She puts her hands together and then rests them on the deep-yellow tablecloth that the waiter had smoothed between them a second earlier and before he can gather himself, she adds weird emphasis in her echoing response. "Time-travuuuhllll," she announces to him, admitting it again. "Time-travel. Really. No joke. You'll get no argument from me, it sounds stupid because it is. But it's true."
"So time-travel like Back to the Future?"
"Well, yeah. But it's weirder than that.
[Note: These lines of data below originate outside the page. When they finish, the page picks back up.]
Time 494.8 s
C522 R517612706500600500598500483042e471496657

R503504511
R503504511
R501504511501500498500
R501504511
It's not, quote-unquote, complex, but it's weirder."
"Okay," he laughs, laying his phone down beside the silverware, fully absorbed by the joke now. "Okay. Prove it to me. You traveled through time. Prove it."
"You're happy."
"Right now? Yeah. Sure," he says, polishing a tooth with his tongue and feeling compelled to avoid eye contact, something he usually can't bring himself to do around her. "Sure. What, you're saying that because I'm happy in our relationship that that's proof that you're a time-traveler?"
"Ya-huh."
She says it, confident, and leans on the wall their table is up against, taking a little bit of a moment to be alone with her sole thought, and she pretends to look around the place, not really buying time, but finding some comfort before what is going to happen next.
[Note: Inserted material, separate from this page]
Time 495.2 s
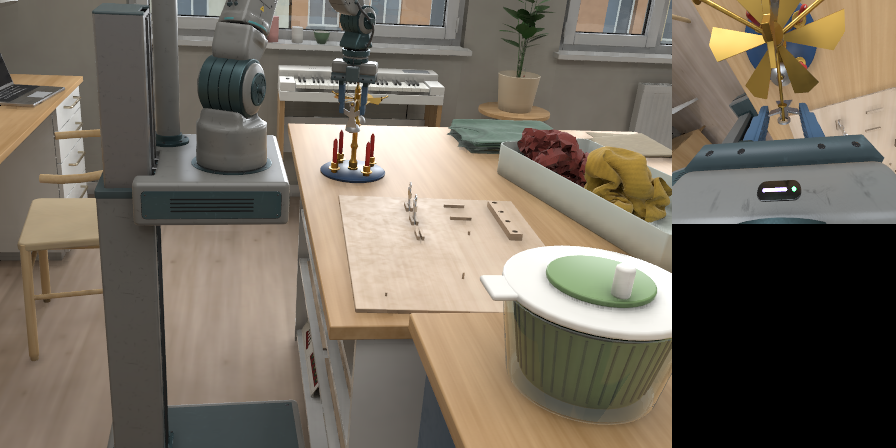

"So this time-traveling," he goes on, playing with his silverware, keeping an eye on her until he cracks up a little and chuckles quietly. "So this time-traveling, it's less like Back to the Future-rules and more like Groundhog Day-rules. You've had this conversation with me a million-billion times and know everything about me after all those tries?"
"Almost exactly. Almost. That's a good place to start. So, look, at some point in the future, humans master time-travel. We can go anywhere in history, do anything, and I was one of the first five to go."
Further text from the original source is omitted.